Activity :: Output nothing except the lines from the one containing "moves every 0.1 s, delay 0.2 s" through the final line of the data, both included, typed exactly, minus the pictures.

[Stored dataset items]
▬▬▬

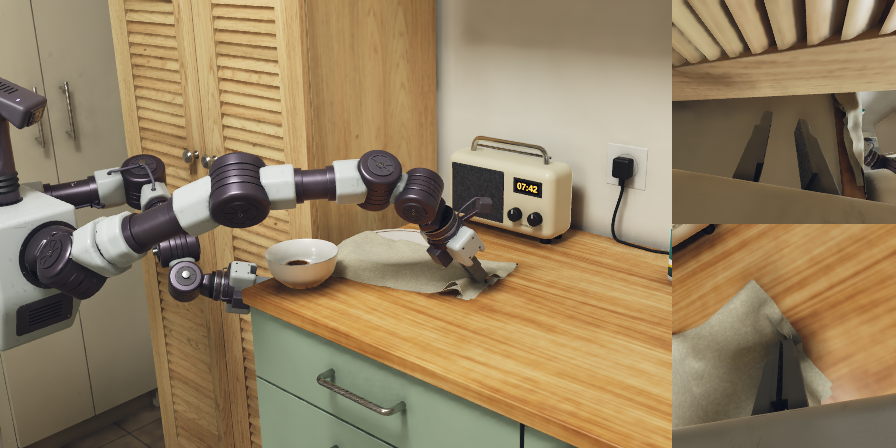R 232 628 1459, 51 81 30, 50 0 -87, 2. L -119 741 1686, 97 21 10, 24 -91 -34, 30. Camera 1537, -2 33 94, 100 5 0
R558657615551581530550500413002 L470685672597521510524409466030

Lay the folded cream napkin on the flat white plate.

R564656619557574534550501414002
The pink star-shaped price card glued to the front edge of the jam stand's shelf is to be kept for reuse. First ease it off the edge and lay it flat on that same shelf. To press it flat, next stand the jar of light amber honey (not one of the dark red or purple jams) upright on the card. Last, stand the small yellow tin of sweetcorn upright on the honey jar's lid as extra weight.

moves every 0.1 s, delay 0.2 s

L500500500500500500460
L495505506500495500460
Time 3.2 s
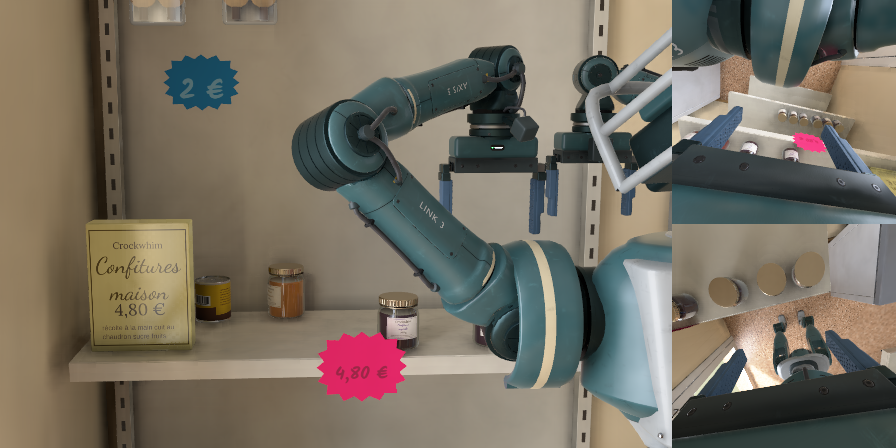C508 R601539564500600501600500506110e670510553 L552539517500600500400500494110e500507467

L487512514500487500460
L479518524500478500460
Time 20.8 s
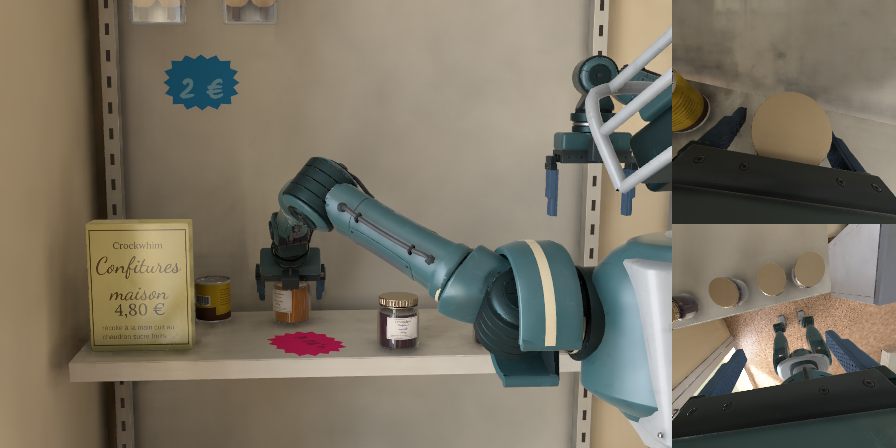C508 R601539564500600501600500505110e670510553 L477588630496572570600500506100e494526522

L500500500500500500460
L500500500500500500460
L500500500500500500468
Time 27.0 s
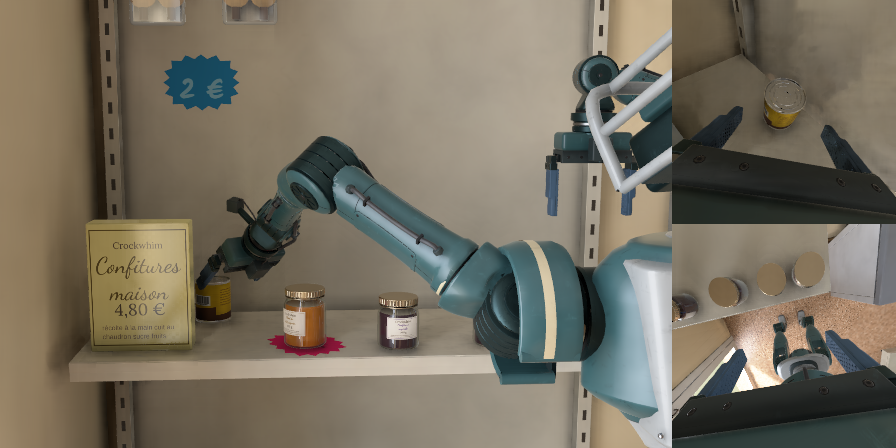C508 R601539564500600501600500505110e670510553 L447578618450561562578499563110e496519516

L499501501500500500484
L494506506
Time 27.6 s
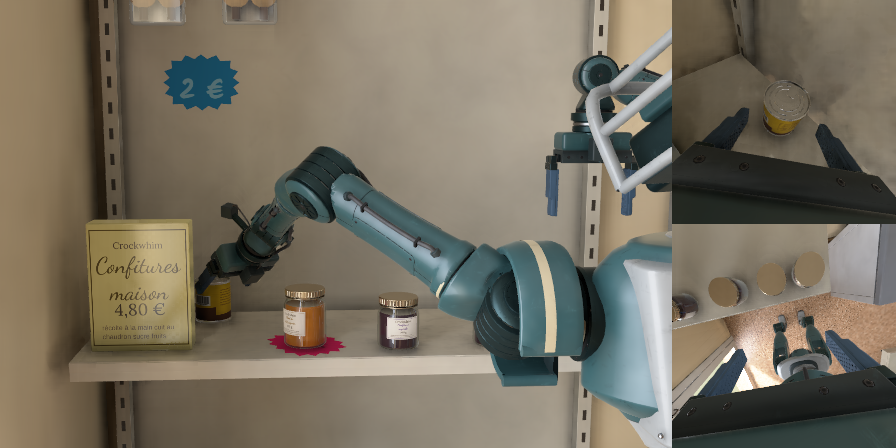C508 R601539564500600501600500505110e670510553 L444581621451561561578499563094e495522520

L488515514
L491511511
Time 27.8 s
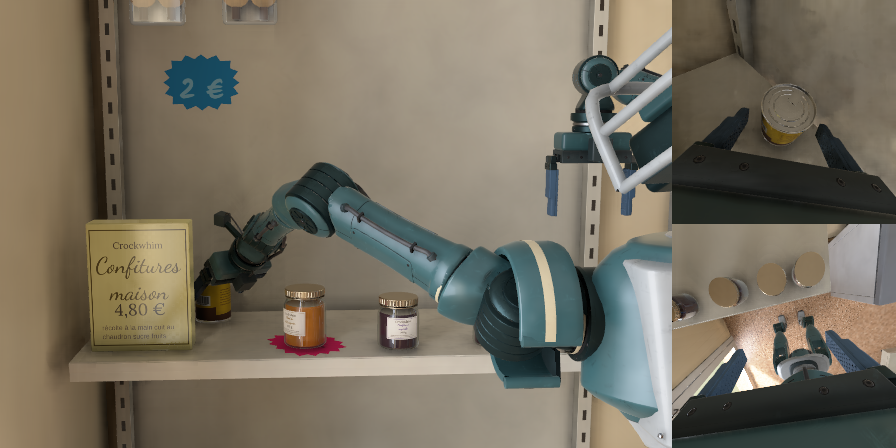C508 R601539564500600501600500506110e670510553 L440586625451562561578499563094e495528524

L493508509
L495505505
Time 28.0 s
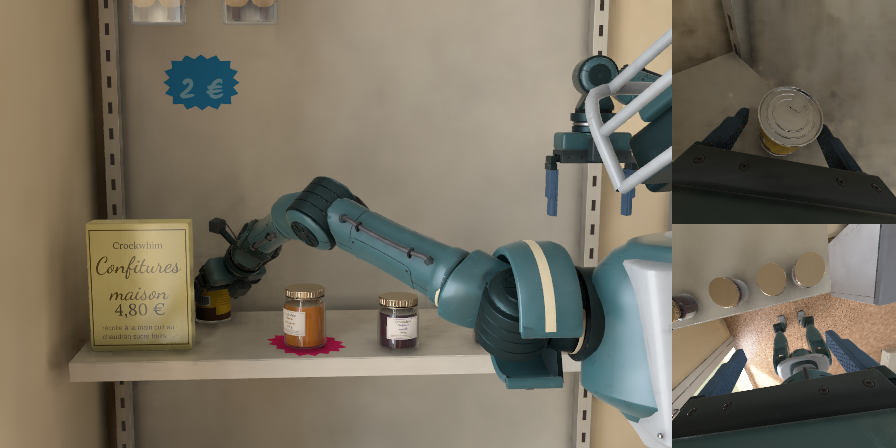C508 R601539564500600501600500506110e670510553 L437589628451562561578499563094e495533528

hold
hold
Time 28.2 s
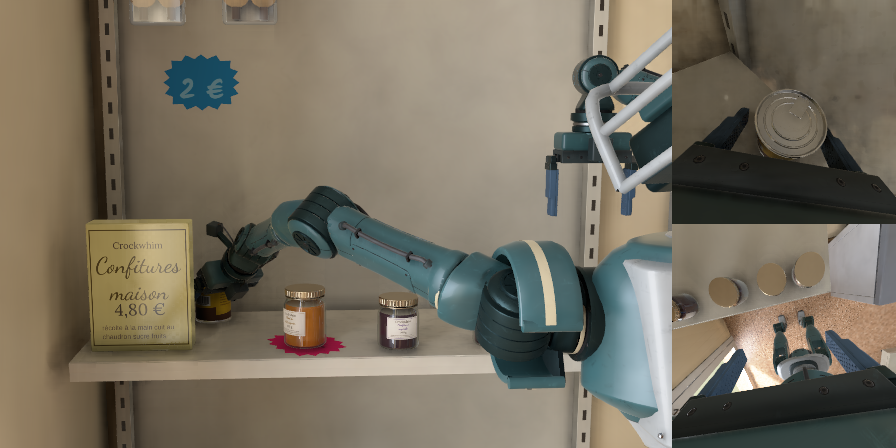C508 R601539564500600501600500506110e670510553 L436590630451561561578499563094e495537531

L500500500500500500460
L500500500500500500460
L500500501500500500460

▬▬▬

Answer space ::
moves every 0.1 s, delay 0.2 s

L500500500500500500460
L495505506500495500460
Time 3.2 s
C508 R601539564500600501600500506110e670510553 L552539517500600500400500494110e500507467

L487512514500487500460
L479518524500478500460
Time 20.8 s
C508 R601539564500600501600500505110e670510553 L477588630496572570600500506100e494526522

L500500500500500500460
L500500500500500500460
L500500500500500500468
Time 27.0 s
C508 R601539564500600501600500505110e670510553 L447578618450561562578499563110e496519516

L499501501500500500484
L494506506
Time 27.6 s
C508 R601539564500600501600500505110e670510553 L444581621451561561578499563094e495522520

L488515514
L491511511
Time 27.8 s
C508 R601539564500600501600500506110e670510553 L440586625451562561578499563094e495528524

L493508509
L495505505
Time 28.0 s
C508 R601539564500600501600500506110e670510553 L437589628451562561578499563094e495533528

hold
hold
Time 28.2 s
C508 R601539564500600501600500506110e670510553 L436590630451561561578499563094e495537531

L500500500500500500460
L500500500500500500460
L500500501500500500460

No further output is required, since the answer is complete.